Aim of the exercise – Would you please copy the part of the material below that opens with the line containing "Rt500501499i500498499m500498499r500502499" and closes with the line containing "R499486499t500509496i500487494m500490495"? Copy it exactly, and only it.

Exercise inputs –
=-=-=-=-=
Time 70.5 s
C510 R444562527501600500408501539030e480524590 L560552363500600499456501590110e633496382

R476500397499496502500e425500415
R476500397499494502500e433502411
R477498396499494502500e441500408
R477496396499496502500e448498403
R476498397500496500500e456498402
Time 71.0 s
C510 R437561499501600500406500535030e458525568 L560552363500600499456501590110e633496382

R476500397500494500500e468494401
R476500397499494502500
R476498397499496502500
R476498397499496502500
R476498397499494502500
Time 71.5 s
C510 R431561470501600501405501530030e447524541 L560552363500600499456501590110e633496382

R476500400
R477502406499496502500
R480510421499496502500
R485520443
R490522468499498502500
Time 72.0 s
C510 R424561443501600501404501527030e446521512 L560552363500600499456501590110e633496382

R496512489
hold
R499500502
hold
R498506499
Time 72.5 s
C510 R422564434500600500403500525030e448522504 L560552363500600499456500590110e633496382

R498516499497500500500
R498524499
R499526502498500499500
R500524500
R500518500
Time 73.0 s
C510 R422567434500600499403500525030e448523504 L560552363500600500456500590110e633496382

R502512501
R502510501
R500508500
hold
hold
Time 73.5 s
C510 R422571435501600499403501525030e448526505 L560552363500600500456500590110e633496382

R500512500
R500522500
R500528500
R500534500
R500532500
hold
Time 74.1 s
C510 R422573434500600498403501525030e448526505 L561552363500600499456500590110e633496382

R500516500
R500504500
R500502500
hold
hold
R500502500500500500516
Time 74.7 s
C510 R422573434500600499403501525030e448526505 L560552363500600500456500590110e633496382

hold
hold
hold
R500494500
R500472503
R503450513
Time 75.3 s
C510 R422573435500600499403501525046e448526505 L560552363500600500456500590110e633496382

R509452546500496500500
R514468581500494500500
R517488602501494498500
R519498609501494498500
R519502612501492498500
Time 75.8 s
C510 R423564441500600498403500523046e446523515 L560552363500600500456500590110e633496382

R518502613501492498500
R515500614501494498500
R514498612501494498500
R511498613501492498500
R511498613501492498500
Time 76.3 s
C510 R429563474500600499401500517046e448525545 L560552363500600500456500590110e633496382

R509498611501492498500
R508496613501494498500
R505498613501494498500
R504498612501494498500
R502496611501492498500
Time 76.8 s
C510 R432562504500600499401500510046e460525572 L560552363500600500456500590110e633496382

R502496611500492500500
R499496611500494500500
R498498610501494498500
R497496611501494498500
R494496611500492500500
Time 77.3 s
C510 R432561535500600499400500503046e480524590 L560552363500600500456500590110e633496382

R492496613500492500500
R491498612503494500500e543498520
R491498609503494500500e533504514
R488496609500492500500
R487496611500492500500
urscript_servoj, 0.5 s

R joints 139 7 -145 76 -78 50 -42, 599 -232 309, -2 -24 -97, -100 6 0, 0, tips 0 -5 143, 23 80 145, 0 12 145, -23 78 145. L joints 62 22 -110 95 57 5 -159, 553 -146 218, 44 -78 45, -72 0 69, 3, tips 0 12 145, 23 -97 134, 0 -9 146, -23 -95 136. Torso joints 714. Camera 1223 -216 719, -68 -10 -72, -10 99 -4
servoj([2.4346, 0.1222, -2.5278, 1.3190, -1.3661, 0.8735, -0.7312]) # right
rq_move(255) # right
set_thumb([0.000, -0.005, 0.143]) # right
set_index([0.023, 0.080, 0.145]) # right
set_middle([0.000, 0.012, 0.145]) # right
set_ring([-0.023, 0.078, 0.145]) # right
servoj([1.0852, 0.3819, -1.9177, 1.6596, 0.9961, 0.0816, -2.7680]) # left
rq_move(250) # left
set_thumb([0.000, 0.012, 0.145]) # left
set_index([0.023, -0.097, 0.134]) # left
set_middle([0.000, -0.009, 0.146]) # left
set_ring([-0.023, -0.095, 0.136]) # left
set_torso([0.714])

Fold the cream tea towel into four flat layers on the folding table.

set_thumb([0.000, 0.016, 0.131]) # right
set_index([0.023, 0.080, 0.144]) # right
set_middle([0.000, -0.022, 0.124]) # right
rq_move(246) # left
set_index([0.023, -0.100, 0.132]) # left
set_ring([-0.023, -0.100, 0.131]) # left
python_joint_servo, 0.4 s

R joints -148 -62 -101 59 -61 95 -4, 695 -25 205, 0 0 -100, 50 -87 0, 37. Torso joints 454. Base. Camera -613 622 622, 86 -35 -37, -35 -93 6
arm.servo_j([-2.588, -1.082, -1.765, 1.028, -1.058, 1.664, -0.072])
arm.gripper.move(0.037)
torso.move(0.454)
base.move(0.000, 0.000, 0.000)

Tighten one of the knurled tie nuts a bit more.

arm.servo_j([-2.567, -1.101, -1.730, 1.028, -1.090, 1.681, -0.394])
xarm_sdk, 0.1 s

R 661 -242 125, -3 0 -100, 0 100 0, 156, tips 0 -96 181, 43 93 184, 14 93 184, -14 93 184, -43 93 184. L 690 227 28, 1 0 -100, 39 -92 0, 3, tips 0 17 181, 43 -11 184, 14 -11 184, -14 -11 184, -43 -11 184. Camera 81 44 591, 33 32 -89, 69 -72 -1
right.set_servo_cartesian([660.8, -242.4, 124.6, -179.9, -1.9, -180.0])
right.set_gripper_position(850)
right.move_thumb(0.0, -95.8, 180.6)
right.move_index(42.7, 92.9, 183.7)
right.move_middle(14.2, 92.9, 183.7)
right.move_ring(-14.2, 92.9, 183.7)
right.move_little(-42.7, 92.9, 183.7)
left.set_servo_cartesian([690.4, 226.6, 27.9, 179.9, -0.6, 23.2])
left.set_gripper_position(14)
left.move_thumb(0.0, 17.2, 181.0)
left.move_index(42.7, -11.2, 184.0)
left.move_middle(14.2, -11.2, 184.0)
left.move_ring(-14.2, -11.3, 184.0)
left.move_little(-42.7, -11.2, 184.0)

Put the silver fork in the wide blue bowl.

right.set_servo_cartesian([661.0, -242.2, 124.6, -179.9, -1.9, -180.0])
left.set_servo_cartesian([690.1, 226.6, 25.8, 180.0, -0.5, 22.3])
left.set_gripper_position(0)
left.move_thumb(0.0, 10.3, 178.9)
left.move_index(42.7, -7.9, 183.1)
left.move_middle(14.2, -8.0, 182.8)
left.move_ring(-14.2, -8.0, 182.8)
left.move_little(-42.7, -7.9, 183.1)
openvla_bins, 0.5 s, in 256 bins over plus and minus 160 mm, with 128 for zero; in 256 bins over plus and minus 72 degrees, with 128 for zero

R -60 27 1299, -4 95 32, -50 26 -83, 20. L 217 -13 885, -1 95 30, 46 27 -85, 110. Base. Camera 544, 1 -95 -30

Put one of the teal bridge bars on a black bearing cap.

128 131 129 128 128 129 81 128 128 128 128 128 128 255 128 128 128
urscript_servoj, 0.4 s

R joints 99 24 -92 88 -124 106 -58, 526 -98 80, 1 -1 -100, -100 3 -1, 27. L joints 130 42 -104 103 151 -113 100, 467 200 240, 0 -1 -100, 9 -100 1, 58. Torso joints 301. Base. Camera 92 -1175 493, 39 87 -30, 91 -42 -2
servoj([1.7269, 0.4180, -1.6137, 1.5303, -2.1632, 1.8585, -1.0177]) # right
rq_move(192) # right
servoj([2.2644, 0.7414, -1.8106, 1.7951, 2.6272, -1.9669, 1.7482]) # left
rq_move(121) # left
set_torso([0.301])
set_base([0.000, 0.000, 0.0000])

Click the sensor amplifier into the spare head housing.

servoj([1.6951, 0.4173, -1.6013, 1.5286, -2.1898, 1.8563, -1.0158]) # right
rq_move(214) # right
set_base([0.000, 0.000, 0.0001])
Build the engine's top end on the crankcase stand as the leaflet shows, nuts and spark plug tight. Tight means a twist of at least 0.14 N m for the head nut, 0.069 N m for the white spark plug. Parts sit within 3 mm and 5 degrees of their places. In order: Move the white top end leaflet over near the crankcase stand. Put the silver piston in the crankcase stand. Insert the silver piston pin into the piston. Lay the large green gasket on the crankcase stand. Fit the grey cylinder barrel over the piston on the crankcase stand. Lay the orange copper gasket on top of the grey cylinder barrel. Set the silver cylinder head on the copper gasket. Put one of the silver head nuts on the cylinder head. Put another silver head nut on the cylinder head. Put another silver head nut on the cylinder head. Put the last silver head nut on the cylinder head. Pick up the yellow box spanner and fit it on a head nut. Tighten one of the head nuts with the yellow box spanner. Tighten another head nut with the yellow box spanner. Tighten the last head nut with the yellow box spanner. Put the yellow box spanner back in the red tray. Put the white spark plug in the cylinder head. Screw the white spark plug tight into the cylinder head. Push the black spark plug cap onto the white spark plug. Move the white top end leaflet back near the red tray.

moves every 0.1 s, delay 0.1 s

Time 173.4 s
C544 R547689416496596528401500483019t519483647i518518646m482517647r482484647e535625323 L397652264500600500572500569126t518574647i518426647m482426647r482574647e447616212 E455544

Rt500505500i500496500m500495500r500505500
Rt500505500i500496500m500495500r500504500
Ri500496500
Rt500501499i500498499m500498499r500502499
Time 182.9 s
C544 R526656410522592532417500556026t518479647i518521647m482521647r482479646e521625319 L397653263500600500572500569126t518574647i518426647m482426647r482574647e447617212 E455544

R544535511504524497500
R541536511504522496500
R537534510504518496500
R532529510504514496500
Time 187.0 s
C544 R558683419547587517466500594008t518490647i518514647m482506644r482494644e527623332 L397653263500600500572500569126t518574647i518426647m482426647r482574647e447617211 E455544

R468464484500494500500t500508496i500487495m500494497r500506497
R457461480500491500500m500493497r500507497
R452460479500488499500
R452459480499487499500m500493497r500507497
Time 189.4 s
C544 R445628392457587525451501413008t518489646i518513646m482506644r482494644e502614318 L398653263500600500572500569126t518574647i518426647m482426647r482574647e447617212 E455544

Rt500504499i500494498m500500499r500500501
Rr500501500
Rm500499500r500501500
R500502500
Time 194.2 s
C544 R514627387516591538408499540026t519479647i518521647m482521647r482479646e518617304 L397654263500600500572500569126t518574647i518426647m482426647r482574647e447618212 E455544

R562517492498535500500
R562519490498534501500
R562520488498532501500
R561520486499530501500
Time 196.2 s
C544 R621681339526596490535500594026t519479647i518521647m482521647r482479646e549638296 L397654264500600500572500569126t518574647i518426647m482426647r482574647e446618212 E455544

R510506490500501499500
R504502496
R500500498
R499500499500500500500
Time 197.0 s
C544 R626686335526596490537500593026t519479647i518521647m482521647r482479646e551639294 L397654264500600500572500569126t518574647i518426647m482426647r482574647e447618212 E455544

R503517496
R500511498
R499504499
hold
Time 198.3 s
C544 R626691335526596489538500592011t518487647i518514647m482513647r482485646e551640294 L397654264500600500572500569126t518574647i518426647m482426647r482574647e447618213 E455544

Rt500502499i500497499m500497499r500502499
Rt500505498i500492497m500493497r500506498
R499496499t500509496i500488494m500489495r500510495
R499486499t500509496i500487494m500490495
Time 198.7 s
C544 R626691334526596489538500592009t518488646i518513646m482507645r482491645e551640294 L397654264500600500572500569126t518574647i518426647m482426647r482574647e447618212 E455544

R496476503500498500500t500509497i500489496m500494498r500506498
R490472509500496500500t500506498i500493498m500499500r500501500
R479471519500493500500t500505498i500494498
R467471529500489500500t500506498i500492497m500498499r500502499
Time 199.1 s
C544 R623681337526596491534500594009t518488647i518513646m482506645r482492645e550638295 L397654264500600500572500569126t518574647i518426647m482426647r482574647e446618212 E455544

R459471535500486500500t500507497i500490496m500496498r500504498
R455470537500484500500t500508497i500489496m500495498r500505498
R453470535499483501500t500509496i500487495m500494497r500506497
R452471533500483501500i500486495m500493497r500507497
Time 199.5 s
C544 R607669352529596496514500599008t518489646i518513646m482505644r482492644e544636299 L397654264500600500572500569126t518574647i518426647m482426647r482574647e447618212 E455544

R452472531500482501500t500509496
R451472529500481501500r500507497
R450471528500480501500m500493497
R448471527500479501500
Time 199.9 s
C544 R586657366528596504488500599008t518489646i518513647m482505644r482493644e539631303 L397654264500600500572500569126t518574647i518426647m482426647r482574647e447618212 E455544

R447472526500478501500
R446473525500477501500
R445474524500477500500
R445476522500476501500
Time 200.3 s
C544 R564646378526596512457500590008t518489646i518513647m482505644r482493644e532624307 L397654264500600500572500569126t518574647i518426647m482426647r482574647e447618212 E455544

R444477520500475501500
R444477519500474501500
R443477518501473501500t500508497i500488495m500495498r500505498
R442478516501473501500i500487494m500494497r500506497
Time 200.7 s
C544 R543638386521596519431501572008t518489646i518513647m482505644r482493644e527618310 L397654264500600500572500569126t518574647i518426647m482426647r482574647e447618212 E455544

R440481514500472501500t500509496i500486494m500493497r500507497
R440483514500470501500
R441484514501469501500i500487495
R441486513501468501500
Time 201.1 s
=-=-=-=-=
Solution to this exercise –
Rt500501499i500498499m500498499r500502499
Time 182.9 s
C544 R526656410522592532417500556026t518479647i518521647m482521647r482479646e521625319 L397653263500600500572500569126t518574647i518426647m482426647r482574647e447617212 E455544

R544535511504524497500
R541536511504522496500
R537534510504518496500
R532529510504514496500
Time 187.0 s
C544 R558683419547587517466500594008t518490647i518514647m482506644r482494644e527623332 L397653263500600500572500569126t518574647i518426647m482426647r482574647e447617211 E455544

R468464484500494500500t500508496i500487495m500494497r500506497
R457461480500491500500m500493497r500507497
R452460479500488499500
R452459480499487499500m500493497r500507497
Time 189.4 s
C544 R445628392457587525451501413008t518489646i518513646m482506644r482494644e502614318 L398653263500600500572500569126t518574647i518426647m482426647r482574647e447617212 E455544

Rt500504499i500494498m500500499r500500501
Rr500501500
Rm500499500r500501500
R500502500
Time 194.2 s
C544 R514627387516591538408499540026t519479647i518521647m482521647r482479646e518617304 L397654263500600500572500569126t518574647i518426647m482426647r482574647e447618212 E455544

R562517492498535500500
R562519490498534501500
R562520488498532501500
R561520486499530501500
Time 196.2 s
C544 R621681339526596490535500594026t519479647i518521647m482521647r482479646e549638296 L397654264500600500572500569126t518574647i518426647m482426647r482574647e446618212 E455544

R510506490500501499500
R504502496
R500500498
R499500499500500500500
Time 197.0 s
C544 R626686335526596490537500593026t519479647i518521647m482521647r482479646e551639294 L397654264500600500572500569126t518574647i518426647m482426647r482574647e447618212 E455544

R503517496
R500511498
R499504499
hold
Time 198.3 s
C544 R626691335526596489538500592011t518487647i518514647m482513647r482485646e551640294 L397654264500600500572500569126t518574647i518426647m482426647r482574647e447618213 E455544

Rt500502499i500497499m500497499r500502499
Rt500505498i500492497m500493497r500506498
R499496499t500509496i500488494m500489495r500510495
R499486499t500509496i500487494m500490495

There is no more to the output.